精通
英语
和
开源
,
擅长
开发
与
培训
,
胸怀四海
第一信赖
Project Overview
In this notebook, you will build a deep neural network that functions as part of an end-to-end automatic speech recognition (ASR) pipeline!
We begin by investigating the LibriSpeech dataset that will be used to train and evaluate your models. Your algorithm will first convert any raw audio to feature representations that are commonly used for ASR. You will then move on to building neural networks that can map these audio features to transcribed text. After learning about the basic types of layers that are often used for deep learning-based approaches to ASR, you will engage in your own investigations by creating and testing your own state-of-the-art models.
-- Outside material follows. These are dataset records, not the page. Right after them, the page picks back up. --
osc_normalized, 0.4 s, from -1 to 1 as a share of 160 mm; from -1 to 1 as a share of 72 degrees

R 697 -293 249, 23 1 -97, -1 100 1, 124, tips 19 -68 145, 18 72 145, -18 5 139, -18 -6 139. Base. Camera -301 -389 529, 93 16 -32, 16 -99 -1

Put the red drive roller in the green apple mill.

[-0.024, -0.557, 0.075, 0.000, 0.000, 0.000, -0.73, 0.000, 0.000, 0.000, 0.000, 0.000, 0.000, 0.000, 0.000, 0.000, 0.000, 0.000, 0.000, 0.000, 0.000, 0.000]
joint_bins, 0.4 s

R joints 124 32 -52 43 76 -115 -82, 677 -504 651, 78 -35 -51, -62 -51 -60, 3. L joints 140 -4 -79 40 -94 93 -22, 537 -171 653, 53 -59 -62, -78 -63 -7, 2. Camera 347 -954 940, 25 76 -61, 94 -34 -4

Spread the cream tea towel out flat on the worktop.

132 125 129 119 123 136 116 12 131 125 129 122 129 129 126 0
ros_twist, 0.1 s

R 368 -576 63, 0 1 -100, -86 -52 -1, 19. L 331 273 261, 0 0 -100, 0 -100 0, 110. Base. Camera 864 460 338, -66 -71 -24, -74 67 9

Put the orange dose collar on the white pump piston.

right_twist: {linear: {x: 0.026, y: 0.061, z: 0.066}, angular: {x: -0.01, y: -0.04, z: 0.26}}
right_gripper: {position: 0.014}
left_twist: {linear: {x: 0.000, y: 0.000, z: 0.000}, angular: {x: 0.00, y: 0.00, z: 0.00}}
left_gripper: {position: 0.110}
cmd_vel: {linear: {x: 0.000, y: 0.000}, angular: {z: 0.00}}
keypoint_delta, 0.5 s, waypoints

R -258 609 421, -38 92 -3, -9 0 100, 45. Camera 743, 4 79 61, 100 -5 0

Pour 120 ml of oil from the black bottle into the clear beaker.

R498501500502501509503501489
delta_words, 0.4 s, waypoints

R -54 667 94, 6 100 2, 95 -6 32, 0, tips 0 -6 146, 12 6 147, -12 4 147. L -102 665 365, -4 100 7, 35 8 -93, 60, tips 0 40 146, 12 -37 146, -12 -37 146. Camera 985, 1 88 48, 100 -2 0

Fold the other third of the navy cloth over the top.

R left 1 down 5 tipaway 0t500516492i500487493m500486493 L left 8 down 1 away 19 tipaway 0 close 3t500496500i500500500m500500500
Throughout the notebook, we provide recommended research papers for additional reading and links to GitHub repositories with interesting implementations. 我们首先研究将用于训练和评估模型的LibriSpeech数据集。您的算法首先将将任何原始音频转换为常用于ASR的要素表示。然后,您将继续构建可以将这些音频特征映射到转录文本的神经网络。在了解了常用于基于深度学习的ASR方法的基本图层类型后,您将通过创建和测试自己最先进的模型来参与自己的调查。在整个笔记本中,我们提供了推荐的研究论文,以便进行额外阅读,并通过有趣的实现链接到GitHub存储库。
Project Instructions
Amazon Web Services
This project requires GPU acceleration to run efficiently. Please refer to the Udacity instructions for setting up a GPU instance for this project, and refer to the project instructions in the classroom for setup. link for AIND students该项目需要GPU加速才能有效运行。有关为此项目设置GPU实例的信息,请参阅Udacity说明,并参阅教室中的项目说明进行设置。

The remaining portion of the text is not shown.